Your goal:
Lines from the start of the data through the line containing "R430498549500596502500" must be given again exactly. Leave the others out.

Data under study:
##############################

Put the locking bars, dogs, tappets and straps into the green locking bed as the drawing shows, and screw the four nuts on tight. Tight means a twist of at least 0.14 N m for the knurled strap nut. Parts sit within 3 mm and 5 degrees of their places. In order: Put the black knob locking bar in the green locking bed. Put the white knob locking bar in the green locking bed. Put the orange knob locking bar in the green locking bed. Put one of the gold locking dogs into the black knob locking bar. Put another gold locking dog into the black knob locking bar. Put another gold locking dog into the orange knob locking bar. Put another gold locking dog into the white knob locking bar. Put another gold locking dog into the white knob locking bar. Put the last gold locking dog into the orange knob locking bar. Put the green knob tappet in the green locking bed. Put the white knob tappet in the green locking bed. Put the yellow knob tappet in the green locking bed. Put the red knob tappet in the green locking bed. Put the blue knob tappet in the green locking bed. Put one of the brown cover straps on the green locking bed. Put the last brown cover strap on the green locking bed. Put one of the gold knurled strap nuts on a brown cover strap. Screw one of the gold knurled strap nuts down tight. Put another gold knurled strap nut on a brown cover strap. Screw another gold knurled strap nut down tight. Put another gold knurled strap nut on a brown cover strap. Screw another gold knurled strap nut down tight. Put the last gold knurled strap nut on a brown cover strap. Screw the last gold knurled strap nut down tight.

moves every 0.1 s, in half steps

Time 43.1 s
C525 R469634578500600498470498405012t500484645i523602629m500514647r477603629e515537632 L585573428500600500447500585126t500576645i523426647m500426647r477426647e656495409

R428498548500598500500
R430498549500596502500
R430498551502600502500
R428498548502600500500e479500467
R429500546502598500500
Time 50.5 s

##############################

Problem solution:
Put the locking bars, dogs, tappets and straps into the green locking bed as the drawing shows, and screw the four nuts on tight. Tight means a twist of at least 0.14 N m for the knurled strap nut. Parts sit within 3 mm and 5 degrees of their places. In order: Put the black knob locking bar in the green locking bed. Put the white knob locking bar in the green locking bed. Put the orange knob locking bar in the green locking bed. Put one of the gold locking dogs into the black knob locking bar. Put another gold locking dog into the black knob locking bar. Put another gold locking dog into the orange knob locking bar. Put another gold locking dog into the white knob locking bar. Put another gold locking dog into the white knob locking bar. Put the last gold locking dog into the orange knob locking bar. Put the green knob tappet in the green locking bed. Put the white knob tappet in the green locking bed. Put the yellow knob tappet in the green locking bed. Put the red knob tappet in the green locking bed. Put the blue knob tappet in the green locking bed. Put one of the brown cover straps on the green locking bed. Put the last brown cover strap on the green locking bed. Put one of the gold knurled strap nuts on a brown cover strap. Screw one of the gold knurled strap nuts down tight. Put another gold knurled strap nut on a brown cover strap. Screw another gold knurled strap nut down tight. Put another gold knurled strap nut on a brown cover strap. Screw another gold knurled strap nut down tight. Put the last gold knurled strap nut on a brown cover strap. Screw the last gold knurled strap nut down tight.

moves every 0.1 s, in half steps

Time 43.1 s
C525 R469634578500600498470498405012t500484645i523602629m500514647r477603629e515537632 L585573428500600500447500585126t500576645i523426647m500426647r477426647e656495409

R428498548500598500500
R430498549500596502500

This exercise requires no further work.